The Majority Opinion does not comport with Musladin. In Musladin, the court instructed lower courts to read 28 U.S.C. § 2254(d)(1) narrowly. Section 2254 of Title 28 of the United States Code provides that:
(d) An application for a writ of habeas corpus on behalf of a person in custody pursuant to the judgment of a State court shall not be granted with respect to any claim that was adjudicated on the merits in State court proceedings unless the adjudication of the claim-
(1) resulted in a decision that was contrary to, or an unreasonable application of clearly established Federal Law, as determined by the Supreme Court of the United States,
28 U.S.C. § 2254(d)(1).
Lower courts ruling after Musladin have heeded this directive and have denied habeas corpus relief in situations in which state courts did not rule contrary to or unreasonably apply clearly established United States Supreme Court holdings (not dicta). See, e.g., Nguyen v. Garcia, 477 F.3d 716 (9th Cir.2007); Locke v. Cattell, 476 F.3d 46 (1 st Cir.2007); Stewart v. Secretary, Department of Corrections, 476 F.3d 1193 (11th Cir.2007).
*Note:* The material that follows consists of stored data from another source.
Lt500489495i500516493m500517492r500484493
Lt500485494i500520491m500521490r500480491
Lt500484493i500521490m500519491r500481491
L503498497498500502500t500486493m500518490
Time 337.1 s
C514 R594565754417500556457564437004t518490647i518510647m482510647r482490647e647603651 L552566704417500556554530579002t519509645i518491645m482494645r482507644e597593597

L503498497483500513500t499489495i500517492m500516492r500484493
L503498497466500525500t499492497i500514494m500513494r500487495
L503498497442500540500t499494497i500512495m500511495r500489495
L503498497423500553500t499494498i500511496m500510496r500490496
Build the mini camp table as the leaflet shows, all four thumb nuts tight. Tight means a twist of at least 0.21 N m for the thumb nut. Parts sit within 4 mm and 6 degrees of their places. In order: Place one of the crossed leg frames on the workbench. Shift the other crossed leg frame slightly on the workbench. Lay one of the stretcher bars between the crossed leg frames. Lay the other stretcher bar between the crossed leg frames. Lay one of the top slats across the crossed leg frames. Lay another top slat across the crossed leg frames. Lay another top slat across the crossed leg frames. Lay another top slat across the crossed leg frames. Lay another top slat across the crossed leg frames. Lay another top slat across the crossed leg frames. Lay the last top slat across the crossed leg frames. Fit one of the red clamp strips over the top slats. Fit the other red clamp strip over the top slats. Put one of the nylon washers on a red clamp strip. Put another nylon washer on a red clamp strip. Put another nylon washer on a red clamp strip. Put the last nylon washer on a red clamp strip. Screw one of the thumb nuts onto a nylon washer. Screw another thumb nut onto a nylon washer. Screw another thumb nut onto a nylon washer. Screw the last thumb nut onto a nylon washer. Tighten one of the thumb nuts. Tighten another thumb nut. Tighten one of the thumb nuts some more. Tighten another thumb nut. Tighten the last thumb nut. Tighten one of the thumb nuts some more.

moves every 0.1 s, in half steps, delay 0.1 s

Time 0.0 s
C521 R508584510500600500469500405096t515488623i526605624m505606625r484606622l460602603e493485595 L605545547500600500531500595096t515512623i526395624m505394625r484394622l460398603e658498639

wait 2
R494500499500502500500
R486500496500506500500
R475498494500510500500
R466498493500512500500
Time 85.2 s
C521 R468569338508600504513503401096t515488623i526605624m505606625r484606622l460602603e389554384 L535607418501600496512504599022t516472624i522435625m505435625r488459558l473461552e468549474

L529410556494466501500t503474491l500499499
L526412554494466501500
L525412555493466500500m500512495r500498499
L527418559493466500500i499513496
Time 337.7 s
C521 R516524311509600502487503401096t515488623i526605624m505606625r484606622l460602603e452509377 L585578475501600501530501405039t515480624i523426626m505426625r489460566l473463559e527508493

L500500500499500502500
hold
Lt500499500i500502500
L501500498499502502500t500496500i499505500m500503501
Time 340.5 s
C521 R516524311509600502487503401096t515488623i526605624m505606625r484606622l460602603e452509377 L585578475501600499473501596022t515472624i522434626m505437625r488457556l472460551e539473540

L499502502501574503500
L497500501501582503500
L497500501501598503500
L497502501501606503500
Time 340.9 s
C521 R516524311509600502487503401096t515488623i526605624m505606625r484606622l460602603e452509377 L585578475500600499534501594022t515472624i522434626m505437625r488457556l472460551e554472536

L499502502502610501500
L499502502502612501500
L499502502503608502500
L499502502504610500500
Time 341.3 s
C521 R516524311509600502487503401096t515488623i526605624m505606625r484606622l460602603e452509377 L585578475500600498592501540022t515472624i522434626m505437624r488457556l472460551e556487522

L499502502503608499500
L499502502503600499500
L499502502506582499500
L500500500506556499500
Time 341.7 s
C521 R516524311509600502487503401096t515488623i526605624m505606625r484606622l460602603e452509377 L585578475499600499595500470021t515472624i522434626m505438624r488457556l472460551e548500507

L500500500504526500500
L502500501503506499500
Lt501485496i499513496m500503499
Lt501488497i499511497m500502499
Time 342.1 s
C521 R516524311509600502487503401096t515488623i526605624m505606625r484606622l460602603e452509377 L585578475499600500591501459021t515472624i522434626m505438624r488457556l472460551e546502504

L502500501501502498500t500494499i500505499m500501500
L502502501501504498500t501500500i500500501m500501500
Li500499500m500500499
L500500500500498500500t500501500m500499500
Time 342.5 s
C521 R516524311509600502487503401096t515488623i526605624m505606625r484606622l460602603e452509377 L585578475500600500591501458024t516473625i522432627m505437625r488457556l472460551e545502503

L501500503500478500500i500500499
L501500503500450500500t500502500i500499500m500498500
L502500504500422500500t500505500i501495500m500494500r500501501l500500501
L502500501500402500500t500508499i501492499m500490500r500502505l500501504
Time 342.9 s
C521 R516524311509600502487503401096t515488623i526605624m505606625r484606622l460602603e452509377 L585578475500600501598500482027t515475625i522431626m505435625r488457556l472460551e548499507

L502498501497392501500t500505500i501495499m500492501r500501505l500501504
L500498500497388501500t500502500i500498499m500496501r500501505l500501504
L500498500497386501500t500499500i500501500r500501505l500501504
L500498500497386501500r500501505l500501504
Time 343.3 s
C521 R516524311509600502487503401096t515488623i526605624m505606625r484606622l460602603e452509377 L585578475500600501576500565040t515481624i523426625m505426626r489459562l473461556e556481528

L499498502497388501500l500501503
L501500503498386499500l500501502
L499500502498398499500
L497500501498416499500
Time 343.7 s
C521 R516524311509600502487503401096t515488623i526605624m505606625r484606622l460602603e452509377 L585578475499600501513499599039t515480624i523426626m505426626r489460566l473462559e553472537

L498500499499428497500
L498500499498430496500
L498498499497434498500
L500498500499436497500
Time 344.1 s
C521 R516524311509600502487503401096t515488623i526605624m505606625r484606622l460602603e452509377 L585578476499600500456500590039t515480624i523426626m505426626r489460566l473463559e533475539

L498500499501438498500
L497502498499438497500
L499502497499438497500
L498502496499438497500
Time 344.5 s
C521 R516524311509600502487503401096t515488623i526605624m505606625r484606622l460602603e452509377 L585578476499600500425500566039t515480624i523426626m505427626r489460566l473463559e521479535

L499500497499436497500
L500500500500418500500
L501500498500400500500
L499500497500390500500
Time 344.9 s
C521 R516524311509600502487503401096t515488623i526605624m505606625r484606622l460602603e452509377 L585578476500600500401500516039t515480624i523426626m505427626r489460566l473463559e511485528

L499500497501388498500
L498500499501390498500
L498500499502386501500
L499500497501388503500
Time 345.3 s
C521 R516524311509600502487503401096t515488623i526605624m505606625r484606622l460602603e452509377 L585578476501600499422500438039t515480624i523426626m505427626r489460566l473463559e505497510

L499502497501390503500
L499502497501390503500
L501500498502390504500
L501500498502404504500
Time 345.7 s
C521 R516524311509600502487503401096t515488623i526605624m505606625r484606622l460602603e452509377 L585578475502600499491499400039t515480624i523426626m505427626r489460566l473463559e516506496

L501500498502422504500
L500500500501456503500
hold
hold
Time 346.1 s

To the best of my knowledge, the United States Supreme Court has never held that an attorney is presumed to be ineffective if he participates in a plea hearing by speaker phone rather than by physical appearance. No such case has been cited to us and no factual situation of this nature has come to the court's attention. Thus, I do not conclude that the decision of the Wisconsin Court of Appeals was erroneous. The Majority has not followed the language in Musladin where Justice Thomas, writing for the Court, holds that “given the lack of holdings from this Court regarding the potentially prejudicial effect of spectators' courtroom conduct” ․ “the Court of Appeals improperly concluded that the California Court of Appeal's decision was contrary to or an unreasonable application of clearly established federal law as determined by this Court,” Musladin, 127 S.Ct. at 654, In Van Patten's case the record reveals no prejudice to the petitioner and the petitioner did not object during the proceedings. Therefore, I respectfully DISSENT from the court's erroneous decision to allow Van Patten v. Deppisch to stand as written.